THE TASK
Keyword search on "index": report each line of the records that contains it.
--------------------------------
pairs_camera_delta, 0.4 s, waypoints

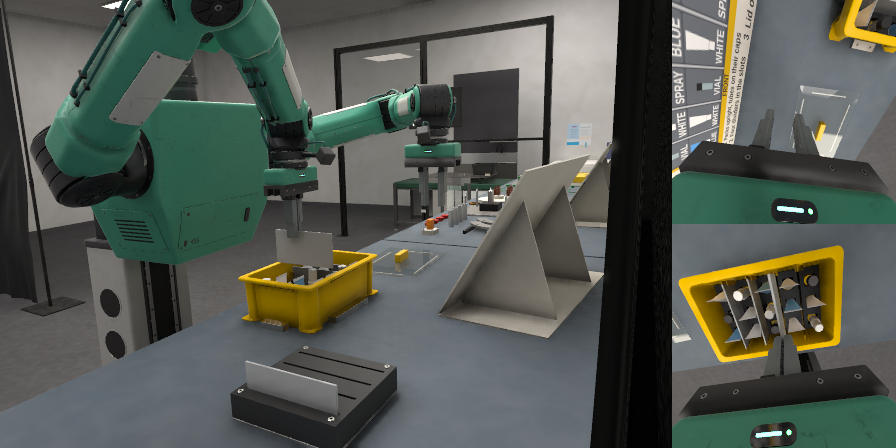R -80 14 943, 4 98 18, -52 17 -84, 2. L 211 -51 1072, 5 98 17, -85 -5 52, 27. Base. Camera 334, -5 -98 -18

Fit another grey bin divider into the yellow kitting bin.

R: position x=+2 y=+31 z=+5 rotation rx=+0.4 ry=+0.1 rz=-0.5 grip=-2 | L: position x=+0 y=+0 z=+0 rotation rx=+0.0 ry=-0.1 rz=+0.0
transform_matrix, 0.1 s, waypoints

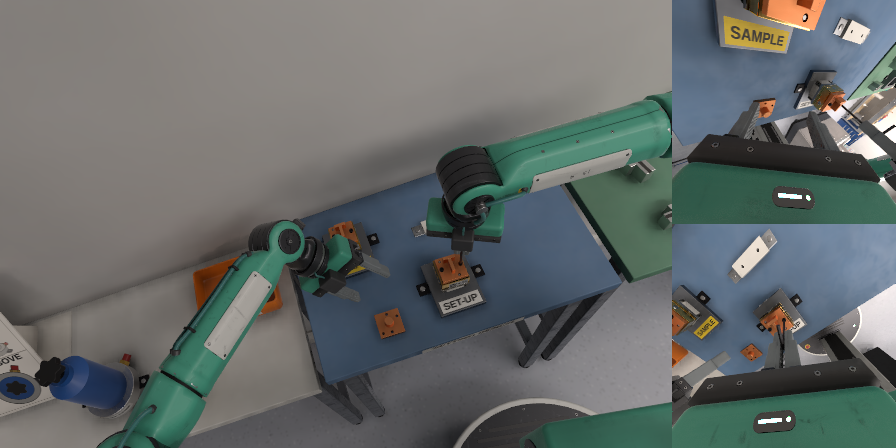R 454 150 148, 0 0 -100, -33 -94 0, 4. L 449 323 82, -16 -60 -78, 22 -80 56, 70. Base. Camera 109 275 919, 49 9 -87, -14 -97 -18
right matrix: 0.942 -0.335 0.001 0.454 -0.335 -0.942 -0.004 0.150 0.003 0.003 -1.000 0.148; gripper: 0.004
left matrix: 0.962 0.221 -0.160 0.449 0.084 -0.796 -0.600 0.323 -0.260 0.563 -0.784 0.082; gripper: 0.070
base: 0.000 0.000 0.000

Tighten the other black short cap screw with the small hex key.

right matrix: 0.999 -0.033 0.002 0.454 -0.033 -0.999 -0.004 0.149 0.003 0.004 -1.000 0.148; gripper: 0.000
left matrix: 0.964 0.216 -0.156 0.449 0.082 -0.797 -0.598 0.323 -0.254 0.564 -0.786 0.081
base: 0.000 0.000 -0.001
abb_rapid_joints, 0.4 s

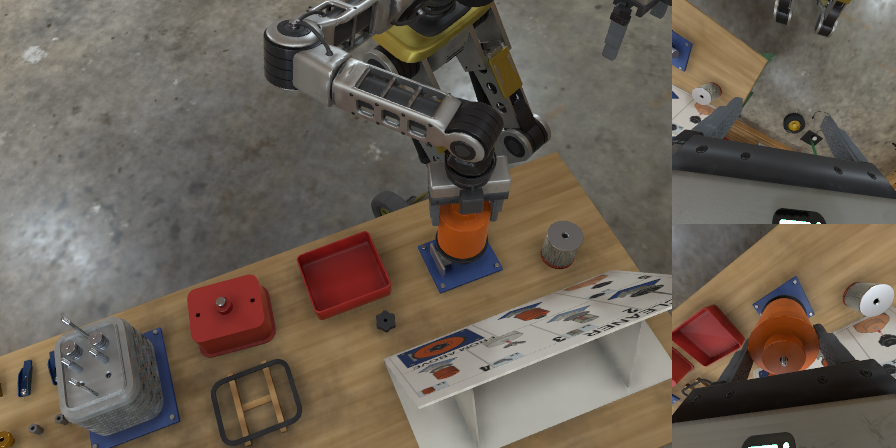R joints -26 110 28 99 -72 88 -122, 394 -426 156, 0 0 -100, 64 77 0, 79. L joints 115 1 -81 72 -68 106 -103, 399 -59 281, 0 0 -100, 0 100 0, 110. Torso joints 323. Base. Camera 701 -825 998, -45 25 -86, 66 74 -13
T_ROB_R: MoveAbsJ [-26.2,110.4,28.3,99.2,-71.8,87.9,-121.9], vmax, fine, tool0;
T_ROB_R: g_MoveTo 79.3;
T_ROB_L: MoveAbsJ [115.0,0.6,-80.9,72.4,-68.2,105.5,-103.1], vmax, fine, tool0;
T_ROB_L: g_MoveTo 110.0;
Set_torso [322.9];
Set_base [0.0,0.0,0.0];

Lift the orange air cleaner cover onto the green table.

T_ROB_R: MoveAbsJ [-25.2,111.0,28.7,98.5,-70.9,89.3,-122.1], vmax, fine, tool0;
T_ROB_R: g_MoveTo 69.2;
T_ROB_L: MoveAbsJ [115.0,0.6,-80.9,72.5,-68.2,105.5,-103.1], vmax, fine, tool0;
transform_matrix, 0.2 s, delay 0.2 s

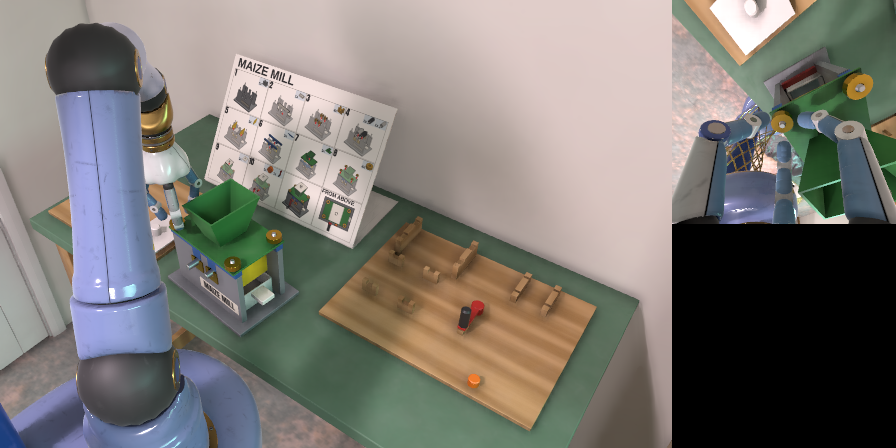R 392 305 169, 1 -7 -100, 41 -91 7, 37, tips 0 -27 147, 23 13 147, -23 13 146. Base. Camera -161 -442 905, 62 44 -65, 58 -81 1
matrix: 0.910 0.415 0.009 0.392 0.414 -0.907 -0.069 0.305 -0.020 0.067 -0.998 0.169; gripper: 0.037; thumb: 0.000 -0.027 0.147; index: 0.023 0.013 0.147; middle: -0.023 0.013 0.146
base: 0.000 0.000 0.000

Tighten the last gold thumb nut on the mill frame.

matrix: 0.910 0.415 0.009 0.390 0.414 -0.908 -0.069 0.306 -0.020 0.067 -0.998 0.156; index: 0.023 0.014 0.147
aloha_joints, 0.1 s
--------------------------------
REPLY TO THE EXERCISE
matrix: 0.910 0.415 0.009 0.392 0.414 -0.907 -0.069 0.305 -0.020 0.067 -0.998 0.169; gripper: 0.037; thumb: 0.000 -0.027 0.147; index: 0.023 0.013 0.147; middle: -0.023 0.013 0.146
matrix: 0.910 0.415 0.009 0.390 0.414 -0.908 -0.069 0.306 -0.020 0.067 -0.998 0.156; index: 0.023 0.014 0.147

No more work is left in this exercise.